Las presiones internas de los propios partidos (recuerdo lo que pasaba en el PDC, por ejemplo) obligó a los líderes a reclamar de Pinochet una reforma a esa Constitución, particularmente para eliminar una norma que estaba en el artículo 8º y que prohibía a personas participar de la vida democrática por sus ideas y no por sus actos. Cáceres y Jarpa, personeros de la derecha, tuvieron el buen tino de aceptar esa propuesta y en el invierno de 1989 otro plebiscito, plasmó esas reformas.
Con un aire algo más respirable y sin masivas violaciones de los derechos humanos se inició el curso de esta democracia protegida o semi-soberana, que fue dejando en claro sus falencias y sus riesgos.
Una sombra militar en los primeros años, la inamovilidad de un sistema económico con enclaves de injusticia como el sistema previsional, la salud y la educación, la falta de renovación política, la rigidez en el enfrentamiento de los problemas, la corrupción.

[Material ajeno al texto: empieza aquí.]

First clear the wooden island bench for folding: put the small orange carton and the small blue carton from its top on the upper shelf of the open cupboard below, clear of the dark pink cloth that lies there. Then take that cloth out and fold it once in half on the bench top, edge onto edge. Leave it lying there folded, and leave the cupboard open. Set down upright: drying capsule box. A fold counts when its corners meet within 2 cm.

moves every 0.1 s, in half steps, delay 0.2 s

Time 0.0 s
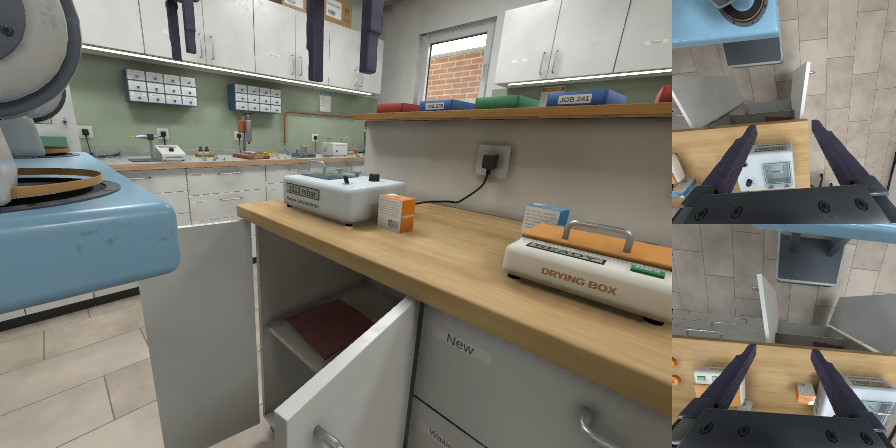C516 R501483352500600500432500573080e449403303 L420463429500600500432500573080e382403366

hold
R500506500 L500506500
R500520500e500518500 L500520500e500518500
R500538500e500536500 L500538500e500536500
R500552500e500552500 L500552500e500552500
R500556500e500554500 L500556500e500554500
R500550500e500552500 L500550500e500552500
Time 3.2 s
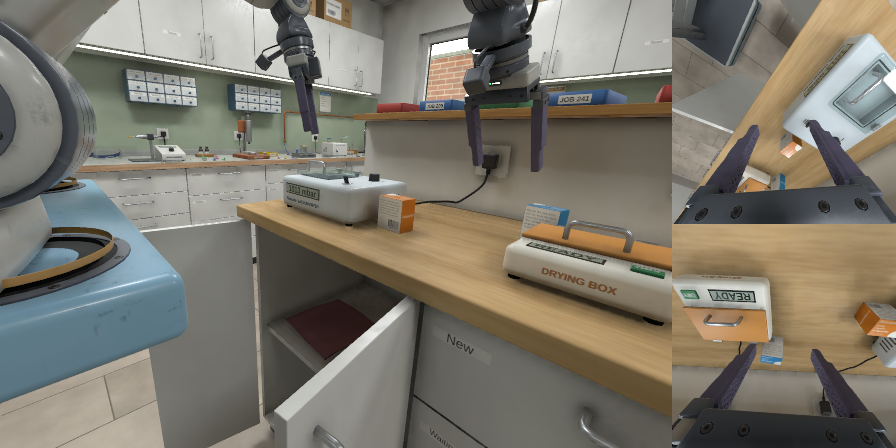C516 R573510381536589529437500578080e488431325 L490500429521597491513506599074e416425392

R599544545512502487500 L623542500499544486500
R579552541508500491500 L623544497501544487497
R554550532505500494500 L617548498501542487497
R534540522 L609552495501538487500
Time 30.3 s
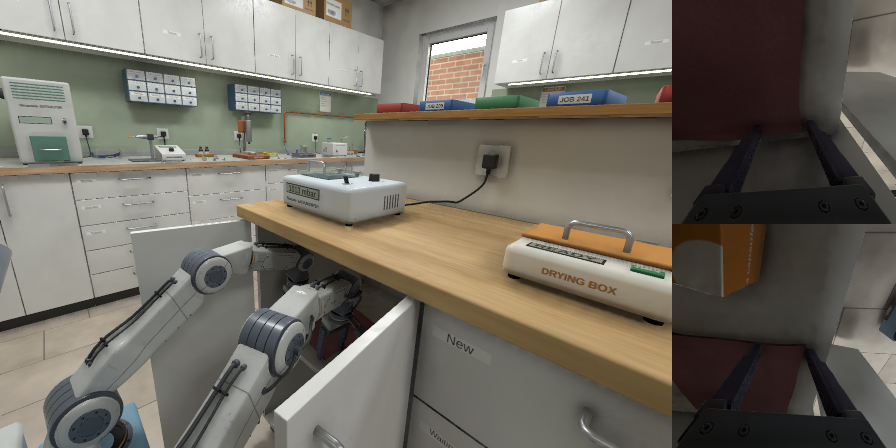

Todo ello, porque estos dirigentes dejaron de serlo en verdad para pasar a ser parte de una “clase”, la “clase política”, encerrada en sí misma, falta de oxígeno y por tanto de ideas, alejada del sentir popular, que paso a paso se ha ido desprestigiando por sus acciones y sus omisiones. Culpar a otros es una vieja táctica que a la luz de lo que ha pasado en Brasil ya no les servirá. El desprestigio de los políticos y por lo tanto de la política como actividad y de la democracia como sistema nos daña a todos, pero los incumbentes siguen sin ver cómo se hunde su barco y emergen posiciones que se alejan del curso que muchos deseamos.
Pasó con Chávez en Venezuela, que siendo en algún momento muy apegado a la derecha, su intento de golpe de Estado cuando era solo militar tuvo miradas de simpatía y ciertos apoyos de la derecha venezolana, terminó en un populismo desatado que va haciendo desaparecer la democracia y la forma de convivencia que conlleva para instalar, con el poco maduro, Maduro una variedad de dictadura que carece de rumbo y destino.
Pasó décadas antes con Perón en Argentina, y luego con otros en Uruguay, Paraguay, Perú, hasta culminar con la victoria de Bolsonaro en un proceso electoral que nadie discute en su legitimidad.
La respuesta de los que tienen otras ideas, la llamada “izquierda” por ejemplo, debe ser primero autocrítica y preguntarse cómo fue que llegaron a ese punto de corrupción que merecieron el desprecio mayoritario de los votantes.
Luego deberán preguntarse acerca del modelo democrático. ¿Es este el mejor para los tiempos que vienen? ¿No habrá que generar respuestas nuevas? ¿Propuestas que quizás aun nadie ha podido instalar pero que algunos han soñado?
Bolsonaro no es el problema, sino el signo evidente de una enfermedad social cuyos síntomas no vieron a tiempo los que desde el poder pudieron haber asumido sus tareas y responsabilidades.
Por lo tanto, eso hay que enfrentarlo con la calma necesaria para que el dirigente se vea obligado a moderar sus acciones, mientras se comienza a desarrollar un plan con objetivos claros que permita a nuestros pueblos construir una democracia sólida, donde haya menos espacios para aventureros, corruptos y líderes mesiánicos.
Y tampoco para quienes quiere aferrarse al poder en su propio beneficio.
Yo, por mientras, declaro que estoy dispuesto a sumar mis esfuerzos, mis ideas, mi conciencia, a esa tarea en Chile.